引き継がれた「グイン・サーガ」

 「寅さんシリーズ」の新作映画が見たいと思っても渥美清さんはもうこの世にはいない。ホイットニー・ヒューストンやマイケル・ジャクソンのニューアルバムが聞きたいと思っても彼らももうこの世にはいない。しかし、そういった夢が技術的には叶う日がいずれやってくるだろう。

 西川きよし・横山やすしの新作漫才が放送されたことがある。CG技術で作ったやすしの映像の声を大平サブローが演じて再現したのだ。最新の音声のサンプリング技術を用いれば、サブローの物まね芸ではなく(これはこれで素晴らしい領域の芸なのだが)、まるで本人が生きているかのような新作を制作することが可能な時代である。

 とはいえ、マイケル・ジャクソンの場合はどうだろう。彼が生きていれば歌ったかもしれない新曲を作曲し、彼が歌っているかのように歌声を音声サンプリングで再生し、まるで彼が生きているかのようなダンス映像をCGで再現したとしても、それがマイケル・ジャクソンの新作であるとファンは受け取ることができるだろうか。

 一方で全く反対の実例がある。「サザエさん」も「ドラえもん」もどちらの作品も作者が亡くなって何年も経つが、いまだに新作が制作されており、ファンはそれを正統な新作として受け止めている。「ルパン三世」も故・山田康雄の声を引き継いだ栗田貫一作品が正統な続編として受け止められている。

[画像のクリックで拡大表示]

 いったい正統な新作、正統な続編とは何だろうか。正しい答えはないだろう。正当な著作者の手によって古くからのスタッフがかかわった続編作品であっても、ファンから100%の支持を得ることは無理である。一方で、偉大な作品の続編を求めるのもファンの心理である。残された著作権の継承者はこのジレンマに悩むものだ。

 今年2月に第1期が完結した「グイン・サーガ・ワールド」はこのジレンマに正面から向き合って、一定の成果を上げた取り組みだと私は捉えている。「グイン・サーガ」とは、ギネスブックには認定されていないが、日本人作家が書き上げた世界最長の小説である。そして多くのファンにとって最高レベルのSFファンタジー冒険小説である。

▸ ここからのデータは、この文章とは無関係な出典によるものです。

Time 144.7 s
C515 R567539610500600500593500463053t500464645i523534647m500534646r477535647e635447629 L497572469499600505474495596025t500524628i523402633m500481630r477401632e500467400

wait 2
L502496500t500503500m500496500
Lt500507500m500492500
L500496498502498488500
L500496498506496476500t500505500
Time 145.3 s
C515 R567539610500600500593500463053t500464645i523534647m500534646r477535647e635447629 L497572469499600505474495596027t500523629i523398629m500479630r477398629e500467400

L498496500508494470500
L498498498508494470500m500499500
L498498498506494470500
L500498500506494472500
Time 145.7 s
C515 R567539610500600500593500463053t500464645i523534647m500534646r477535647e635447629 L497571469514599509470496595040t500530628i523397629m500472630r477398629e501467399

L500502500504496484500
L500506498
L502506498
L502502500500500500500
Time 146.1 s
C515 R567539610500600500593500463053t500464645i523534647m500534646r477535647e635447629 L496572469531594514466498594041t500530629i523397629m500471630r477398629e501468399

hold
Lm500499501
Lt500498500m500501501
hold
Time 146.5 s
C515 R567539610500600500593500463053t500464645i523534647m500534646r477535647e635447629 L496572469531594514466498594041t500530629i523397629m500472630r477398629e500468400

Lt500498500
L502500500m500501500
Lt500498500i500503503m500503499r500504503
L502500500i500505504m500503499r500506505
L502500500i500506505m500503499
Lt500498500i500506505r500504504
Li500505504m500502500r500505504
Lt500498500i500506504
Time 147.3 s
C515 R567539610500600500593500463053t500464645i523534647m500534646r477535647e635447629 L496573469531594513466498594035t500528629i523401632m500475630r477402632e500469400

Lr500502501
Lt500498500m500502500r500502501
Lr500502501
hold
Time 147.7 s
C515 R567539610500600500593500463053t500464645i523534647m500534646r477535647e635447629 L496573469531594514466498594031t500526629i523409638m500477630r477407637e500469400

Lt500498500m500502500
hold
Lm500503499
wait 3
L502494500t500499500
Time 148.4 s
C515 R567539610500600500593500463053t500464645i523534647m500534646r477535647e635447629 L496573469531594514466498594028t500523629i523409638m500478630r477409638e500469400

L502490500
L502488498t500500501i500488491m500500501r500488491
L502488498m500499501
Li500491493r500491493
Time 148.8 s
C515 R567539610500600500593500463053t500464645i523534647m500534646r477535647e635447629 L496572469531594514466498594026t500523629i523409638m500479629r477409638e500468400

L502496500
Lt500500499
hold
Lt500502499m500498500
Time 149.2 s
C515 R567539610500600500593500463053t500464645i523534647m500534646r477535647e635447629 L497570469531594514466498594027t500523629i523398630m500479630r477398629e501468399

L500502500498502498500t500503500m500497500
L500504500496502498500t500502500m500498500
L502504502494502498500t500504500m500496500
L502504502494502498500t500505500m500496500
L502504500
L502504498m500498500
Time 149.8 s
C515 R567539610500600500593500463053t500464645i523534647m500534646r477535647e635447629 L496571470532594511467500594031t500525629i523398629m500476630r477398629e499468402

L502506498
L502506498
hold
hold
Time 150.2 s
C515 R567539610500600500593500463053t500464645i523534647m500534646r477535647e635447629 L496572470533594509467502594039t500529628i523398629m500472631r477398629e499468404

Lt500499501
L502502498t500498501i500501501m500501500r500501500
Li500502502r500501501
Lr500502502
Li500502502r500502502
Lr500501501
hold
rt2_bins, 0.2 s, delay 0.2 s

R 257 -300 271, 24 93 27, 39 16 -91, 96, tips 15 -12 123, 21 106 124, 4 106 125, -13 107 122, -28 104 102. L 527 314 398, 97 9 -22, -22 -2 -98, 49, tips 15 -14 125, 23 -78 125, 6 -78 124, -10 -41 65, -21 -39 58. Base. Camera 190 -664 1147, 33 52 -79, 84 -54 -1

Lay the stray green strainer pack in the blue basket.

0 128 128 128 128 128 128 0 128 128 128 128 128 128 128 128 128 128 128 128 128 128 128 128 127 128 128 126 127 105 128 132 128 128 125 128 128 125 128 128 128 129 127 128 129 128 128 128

 グイン・サーガ第1巻は、作者・栗本薫の手によって1979年に刊行された。当初全100巻で完結とされていたが、2005年に100巻目が刊行されてもまだ物語は途中で、終わる気配すらなく、さらに大きな物語へと展開していった。そして2009年に作者が膵臓がんで逝去したことで、この物語は突然130巻で終了することとなる。

 さまざまな人々が、栗本薫という偉大な作家の死と同時に、取り残されてしまった。十数万人と推定される読者たち、巨大な物語の中でいきいきと活動をしてきた登場人物たち、そして、グイン・サーガの編集者であり、栗本薫のご主人でもある今岡清氏。皆、気持ち同じくして、物語の突然の終わりを迎えることとなってしまった。

 当初、今岡氏は「この物語の続編はありえない」と考えていたそうだ。全体のプロット案や制作ノートが残されているとはいえ、稀代のストーリーテラーである栗本薫の手によって、それらの物語は突然の変化をみせ、結局のところ、物語がどこに向かうのか誰にも予測がつかない状態となっていた。それを継げる者などいるわけがないというわけだ。

 そもそもグイン・サーガは栗本薫の手によるものだからこその作品であり、他の誰が書いてもそれはグイン・サーガにはならないという意見もある。だから、130巻で終了した正伝のその後が出るなどということを想像できる者は少なかっただろう。

 ところが、当の栗本薫本人が晩年、次のような文章を著している。

 「自分がもしかなり早く死んでしまうようなことがあっても、誰かがこの物語を語り継いでくれればよい。どこかの遠い国の神話伝説のように、いろいろな語り部が語り継ぎ、接ぎ木をし、話をこしらえ、さらにあたらしくして、いろんな枝を茂らせながら(後略)」

 この言葉を受け止めた今岡氏は栗本薫の手によらない「グイン・サーガ外伝」を世に出すプロジェクトの開始を宣言した。それが昨年5月から1年かけて4巻にわたって展開されたグイン・サーガ・ワールドという実験的な続編プロジェクトなのである。